In my post on Modes of Communication, there was one type of communication I didn't mention. That was not communicating. I think in almost every disagreement I have had with colleagues, people I oversee, members of my family, or people higher than me in my organizations the fundamental issue is that communication was mishandled or didn't happen. Even if the information being delivered was something that people would not want to hear, not delivering that information has greater ramifications than delivering it.
There are a lot of reasons to not have those conversations. We might legitimately not have the time in the moment to be able to have the conversation fully enough to give it justice, so we need to hold off. The person we need to have the conversation with may not be in the right frame of mind to be able to hear the message being delivered (more on that later). We might be scared, nervous, afraid, anxious, or any other "flight mode" word about the reaction we will receive to delivering that message. But in the end, the reaction to catching someone completely off guard will be worse than having the hard conversation. Or, not having the conversation will lead to nothing ever changing. The cost of NOT having those conversations is considerably worse than having them, working through the discomfort, and then seeing the change that occurs. You can then recognize the progress when it is made, and celebrate the successes.
I had a teacher last year that had a family member in a really bad health situation, in fact last rights had been read.
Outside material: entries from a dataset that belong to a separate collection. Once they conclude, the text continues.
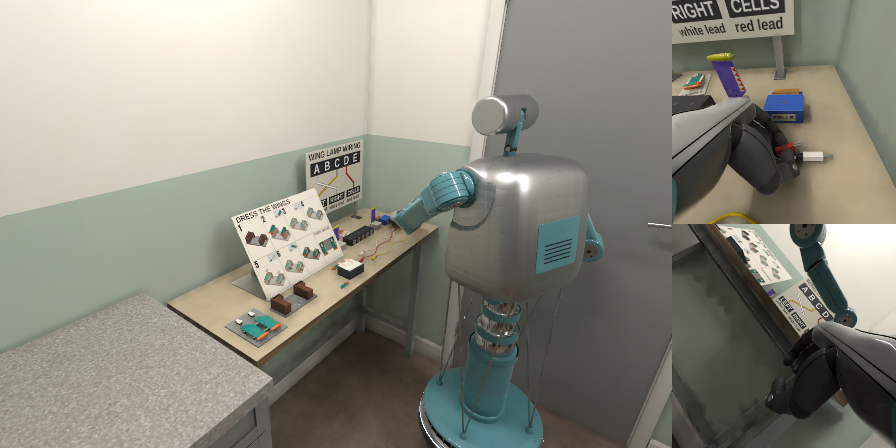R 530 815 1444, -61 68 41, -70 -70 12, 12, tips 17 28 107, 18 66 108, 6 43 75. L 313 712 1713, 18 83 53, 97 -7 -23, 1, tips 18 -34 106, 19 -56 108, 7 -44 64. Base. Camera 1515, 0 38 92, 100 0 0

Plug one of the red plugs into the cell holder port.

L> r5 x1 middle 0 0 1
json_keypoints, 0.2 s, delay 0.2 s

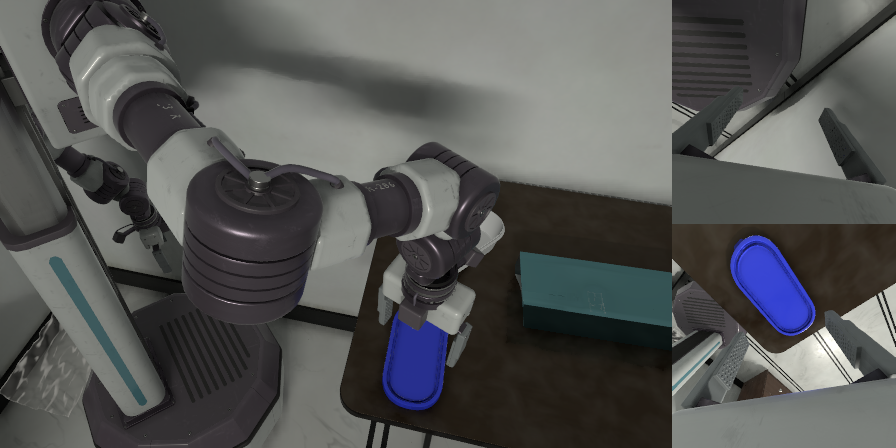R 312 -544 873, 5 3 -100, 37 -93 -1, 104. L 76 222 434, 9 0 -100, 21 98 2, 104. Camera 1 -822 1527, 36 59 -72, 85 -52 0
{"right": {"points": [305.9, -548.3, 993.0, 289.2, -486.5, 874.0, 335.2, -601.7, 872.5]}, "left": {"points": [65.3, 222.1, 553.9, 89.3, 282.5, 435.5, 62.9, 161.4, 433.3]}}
Unrelated to this family health crisis, this teacher was not showing growth on an important area, which was leading to their students having lower success. I needed to talk with this person about their professional practice, but I also needed to let them know I cared about them and their family. I chose in the moment to only focus on their family, but made sure to come back in a few days when the ailing family member miraculously pulled through to have the professional conversation. That person could hear the message, had some breakthrough ideas of their own, and in the last month or so of our academic year showed incredibly improvements!
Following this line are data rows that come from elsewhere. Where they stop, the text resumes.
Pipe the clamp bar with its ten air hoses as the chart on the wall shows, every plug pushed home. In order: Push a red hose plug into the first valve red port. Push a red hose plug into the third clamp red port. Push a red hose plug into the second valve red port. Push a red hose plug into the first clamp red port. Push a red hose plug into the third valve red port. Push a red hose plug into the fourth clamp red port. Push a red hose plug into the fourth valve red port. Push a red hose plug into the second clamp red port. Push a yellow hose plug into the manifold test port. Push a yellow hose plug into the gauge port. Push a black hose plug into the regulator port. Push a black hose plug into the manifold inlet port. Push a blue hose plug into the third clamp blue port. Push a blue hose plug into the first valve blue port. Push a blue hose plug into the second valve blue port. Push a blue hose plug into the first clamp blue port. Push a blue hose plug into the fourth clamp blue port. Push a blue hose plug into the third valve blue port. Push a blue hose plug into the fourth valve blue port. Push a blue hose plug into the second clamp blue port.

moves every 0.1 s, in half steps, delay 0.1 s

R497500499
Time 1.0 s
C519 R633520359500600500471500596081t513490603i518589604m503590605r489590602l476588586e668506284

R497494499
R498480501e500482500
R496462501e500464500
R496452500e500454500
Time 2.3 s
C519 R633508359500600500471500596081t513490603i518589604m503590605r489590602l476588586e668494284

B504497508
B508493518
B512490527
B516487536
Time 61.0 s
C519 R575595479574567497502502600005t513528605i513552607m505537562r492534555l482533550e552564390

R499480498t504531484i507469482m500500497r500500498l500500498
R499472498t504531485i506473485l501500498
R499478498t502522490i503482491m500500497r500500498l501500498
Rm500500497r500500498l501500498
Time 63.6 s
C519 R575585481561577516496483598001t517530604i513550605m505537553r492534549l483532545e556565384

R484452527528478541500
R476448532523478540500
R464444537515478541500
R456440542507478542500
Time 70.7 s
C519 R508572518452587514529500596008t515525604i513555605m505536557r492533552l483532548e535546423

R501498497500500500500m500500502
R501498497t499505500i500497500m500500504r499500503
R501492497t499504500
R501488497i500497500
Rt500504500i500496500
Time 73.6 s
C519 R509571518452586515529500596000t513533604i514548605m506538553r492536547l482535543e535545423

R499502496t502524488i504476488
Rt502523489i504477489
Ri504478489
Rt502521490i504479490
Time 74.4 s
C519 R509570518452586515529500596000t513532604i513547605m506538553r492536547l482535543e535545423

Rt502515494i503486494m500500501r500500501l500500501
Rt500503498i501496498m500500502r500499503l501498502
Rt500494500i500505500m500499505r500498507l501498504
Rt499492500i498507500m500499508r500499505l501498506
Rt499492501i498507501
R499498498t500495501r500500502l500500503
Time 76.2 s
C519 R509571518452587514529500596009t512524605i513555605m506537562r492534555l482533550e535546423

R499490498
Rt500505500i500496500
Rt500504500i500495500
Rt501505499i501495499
In my first leadership role, I had a person I oversaw that was just a mean spirited person. They were abrasive towards others, had no accountability for their own actions or inactions, and when held accountable would unleash ire on those trying to redirect them. My first attempts at being freindly to the person only lead them to see me as someone weaker than them they could walk over. I am not a confrontational person, so when these attempts didn't work, I avoided the person thinking I couldn't make much of a difference. This lead to the colleagues of this person coming to me to complain about the actions of the malcontent, and getting frustrated I wasn't doing enough. The department I had just taken over was quickly unraveling, good people were being hurt, and students were not being served.
At some point that year, my leadership colleagues gave me a book called The No Asshole Rule, and it gave some great advice and encouragement to how to deal with this person. I highly recommend reading it! My taking action in a way that this person could relate to led to them making small changes for short periods of time. But it also allowed for me to start documenting the behaviors as they happened, the courage to redirect this person as needed, and ultimately led to this person being changed roles in the organization. My NOT having conversations was destroying the entire department I was overseeing, and not helping the students we were serving. Starting the conversations led to a different kind of discomfort, but one that ultimately led to the important change that needed to occur.
So the next time you are scared, nervous, hesitant or worried about taking an action, think of the costs of NOT. Sometimes, delaying the action makes sense but you cannot push off the actions you want too long or you will be leading to negative results. And that is not being a leader!